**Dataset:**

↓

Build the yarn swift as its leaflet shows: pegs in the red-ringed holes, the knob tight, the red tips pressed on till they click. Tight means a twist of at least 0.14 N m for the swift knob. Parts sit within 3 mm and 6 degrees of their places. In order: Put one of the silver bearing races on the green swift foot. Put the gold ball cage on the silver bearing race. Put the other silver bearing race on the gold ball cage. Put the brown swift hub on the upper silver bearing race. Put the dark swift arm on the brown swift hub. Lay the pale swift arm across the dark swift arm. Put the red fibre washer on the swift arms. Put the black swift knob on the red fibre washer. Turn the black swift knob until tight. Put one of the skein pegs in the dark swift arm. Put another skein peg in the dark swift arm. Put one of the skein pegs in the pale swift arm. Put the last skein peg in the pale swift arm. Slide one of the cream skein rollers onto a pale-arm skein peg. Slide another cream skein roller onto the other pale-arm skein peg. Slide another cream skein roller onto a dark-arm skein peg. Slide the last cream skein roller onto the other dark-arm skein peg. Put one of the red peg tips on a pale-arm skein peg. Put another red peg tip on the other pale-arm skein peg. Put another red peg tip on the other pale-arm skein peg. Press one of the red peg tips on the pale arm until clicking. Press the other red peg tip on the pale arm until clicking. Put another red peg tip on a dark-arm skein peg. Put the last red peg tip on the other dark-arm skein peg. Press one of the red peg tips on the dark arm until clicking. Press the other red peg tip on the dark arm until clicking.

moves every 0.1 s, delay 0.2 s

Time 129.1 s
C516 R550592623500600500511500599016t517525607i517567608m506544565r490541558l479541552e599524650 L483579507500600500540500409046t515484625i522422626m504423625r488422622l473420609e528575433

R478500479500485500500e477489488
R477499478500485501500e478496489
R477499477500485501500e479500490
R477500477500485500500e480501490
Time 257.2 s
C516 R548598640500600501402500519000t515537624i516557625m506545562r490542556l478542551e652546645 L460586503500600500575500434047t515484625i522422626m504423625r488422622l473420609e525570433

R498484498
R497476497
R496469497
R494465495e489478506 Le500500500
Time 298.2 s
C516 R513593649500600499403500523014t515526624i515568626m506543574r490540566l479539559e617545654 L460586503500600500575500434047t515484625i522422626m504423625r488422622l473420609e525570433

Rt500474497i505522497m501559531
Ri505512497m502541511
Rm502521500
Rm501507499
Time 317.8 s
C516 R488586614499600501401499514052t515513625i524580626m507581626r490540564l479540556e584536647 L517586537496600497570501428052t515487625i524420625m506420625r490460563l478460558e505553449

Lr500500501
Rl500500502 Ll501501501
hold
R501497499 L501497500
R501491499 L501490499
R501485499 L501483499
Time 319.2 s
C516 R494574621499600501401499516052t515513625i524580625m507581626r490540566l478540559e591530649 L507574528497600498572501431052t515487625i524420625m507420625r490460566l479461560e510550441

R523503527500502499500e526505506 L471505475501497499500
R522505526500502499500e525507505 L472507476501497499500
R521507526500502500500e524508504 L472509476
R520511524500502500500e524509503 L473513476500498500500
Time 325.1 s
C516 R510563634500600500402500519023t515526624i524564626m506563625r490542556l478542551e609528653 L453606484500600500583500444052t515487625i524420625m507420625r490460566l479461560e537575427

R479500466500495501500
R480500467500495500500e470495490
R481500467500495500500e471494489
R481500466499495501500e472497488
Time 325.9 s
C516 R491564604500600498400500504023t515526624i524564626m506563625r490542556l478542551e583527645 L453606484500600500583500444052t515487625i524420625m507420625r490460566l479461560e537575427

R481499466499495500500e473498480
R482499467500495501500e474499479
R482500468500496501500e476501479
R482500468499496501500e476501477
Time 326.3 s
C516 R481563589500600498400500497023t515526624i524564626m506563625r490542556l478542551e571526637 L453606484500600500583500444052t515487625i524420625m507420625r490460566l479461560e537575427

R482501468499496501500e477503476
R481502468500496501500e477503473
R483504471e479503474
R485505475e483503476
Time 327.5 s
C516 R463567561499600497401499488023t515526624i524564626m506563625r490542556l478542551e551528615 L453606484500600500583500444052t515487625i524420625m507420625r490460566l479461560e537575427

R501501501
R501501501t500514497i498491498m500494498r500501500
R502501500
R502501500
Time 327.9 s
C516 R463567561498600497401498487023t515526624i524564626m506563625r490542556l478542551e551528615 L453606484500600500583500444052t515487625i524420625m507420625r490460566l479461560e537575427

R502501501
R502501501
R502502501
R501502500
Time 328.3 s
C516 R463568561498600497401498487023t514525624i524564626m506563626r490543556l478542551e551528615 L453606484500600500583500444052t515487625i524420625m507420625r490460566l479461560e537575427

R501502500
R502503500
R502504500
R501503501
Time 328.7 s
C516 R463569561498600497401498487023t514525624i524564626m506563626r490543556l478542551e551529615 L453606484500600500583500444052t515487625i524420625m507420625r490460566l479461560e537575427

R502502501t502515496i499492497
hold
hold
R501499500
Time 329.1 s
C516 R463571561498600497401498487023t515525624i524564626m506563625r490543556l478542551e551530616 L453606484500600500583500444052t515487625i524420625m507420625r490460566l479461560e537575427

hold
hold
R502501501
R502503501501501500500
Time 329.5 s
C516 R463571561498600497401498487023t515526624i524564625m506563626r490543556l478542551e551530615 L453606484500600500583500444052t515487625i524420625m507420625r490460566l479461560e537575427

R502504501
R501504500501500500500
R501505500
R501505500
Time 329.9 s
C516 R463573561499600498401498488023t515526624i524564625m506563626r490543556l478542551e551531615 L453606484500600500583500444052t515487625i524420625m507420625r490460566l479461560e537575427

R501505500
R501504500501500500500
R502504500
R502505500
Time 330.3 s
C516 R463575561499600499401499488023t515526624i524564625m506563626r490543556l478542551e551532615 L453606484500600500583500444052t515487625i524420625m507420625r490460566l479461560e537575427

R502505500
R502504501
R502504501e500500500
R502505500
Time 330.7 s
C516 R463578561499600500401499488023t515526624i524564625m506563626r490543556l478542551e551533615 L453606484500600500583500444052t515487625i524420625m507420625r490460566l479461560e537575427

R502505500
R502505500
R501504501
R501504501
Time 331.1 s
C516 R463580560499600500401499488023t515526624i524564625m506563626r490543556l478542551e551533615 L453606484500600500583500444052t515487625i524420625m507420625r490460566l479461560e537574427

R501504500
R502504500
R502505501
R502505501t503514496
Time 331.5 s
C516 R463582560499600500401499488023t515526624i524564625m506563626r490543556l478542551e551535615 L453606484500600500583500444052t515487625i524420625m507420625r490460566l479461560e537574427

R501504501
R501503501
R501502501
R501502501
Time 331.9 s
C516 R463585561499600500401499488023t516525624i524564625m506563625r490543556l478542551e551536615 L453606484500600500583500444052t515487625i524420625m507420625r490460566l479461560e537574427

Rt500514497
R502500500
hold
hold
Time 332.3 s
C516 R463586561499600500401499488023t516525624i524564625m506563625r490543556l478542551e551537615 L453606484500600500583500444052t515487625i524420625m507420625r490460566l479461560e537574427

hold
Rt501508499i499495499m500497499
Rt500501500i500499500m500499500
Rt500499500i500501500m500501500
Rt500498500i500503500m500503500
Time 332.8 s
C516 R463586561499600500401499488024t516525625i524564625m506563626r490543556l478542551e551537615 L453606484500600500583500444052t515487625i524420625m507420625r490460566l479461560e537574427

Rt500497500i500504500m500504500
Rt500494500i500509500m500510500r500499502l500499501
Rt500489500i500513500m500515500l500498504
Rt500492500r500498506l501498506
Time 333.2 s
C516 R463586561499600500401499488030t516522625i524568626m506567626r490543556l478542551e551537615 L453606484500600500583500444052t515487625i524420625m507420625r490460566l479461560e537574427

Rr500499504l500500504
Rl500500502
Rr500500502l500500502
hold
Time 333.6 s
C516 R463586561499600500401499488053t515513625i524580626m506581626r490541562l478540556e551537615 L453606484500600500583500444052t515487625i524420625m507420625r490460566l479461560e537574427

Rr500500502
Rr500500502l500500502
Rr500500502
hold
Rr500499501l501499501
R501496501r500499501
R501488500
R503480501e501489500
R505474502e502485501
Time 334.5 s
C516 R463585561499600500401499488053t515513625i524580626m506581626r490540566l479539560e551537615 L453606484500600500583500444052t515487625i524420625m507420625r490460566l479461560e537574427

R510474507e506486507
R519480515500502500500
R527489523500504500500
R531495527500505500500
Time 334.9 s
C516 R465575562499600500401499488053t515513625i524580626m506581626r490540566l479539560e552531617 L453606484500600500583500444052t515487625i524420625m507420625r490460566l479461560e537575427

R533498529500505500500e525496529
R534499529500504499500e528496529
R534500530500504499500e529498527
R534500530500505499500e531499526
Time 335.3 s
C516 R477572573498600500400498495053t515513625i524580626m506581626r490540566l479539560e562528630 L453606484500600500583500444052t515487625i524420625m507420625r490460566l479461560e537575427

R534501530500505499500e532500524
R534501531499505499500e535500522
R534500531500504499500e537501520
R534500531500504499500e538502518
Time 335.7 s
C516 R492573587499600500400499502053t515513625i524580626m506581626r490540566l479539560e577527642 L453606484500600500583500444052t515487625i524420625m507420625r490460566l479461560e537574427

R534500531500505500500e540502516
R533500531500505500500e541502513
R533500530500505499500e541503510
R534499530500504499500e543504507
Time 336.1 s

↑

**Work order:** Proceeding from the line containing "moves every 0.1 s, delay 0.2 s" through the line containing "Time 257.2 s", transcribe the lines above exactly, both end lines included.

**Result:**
moves every 0.1 s, delay 0.2 s

Time 129.1 s
C516 R550592623500600500511500599016t517525607i517567608m506544565r490541558l479541552e599524650 L483579507500600500540500409046t515484625i522422626m504423625r488422622l473420609e528575433

R478500479500485500500e477489488
R477499478500485501500e478496489
R477499477500485501500e479500490
R477500477500485500500e480501490
Time 257.2 s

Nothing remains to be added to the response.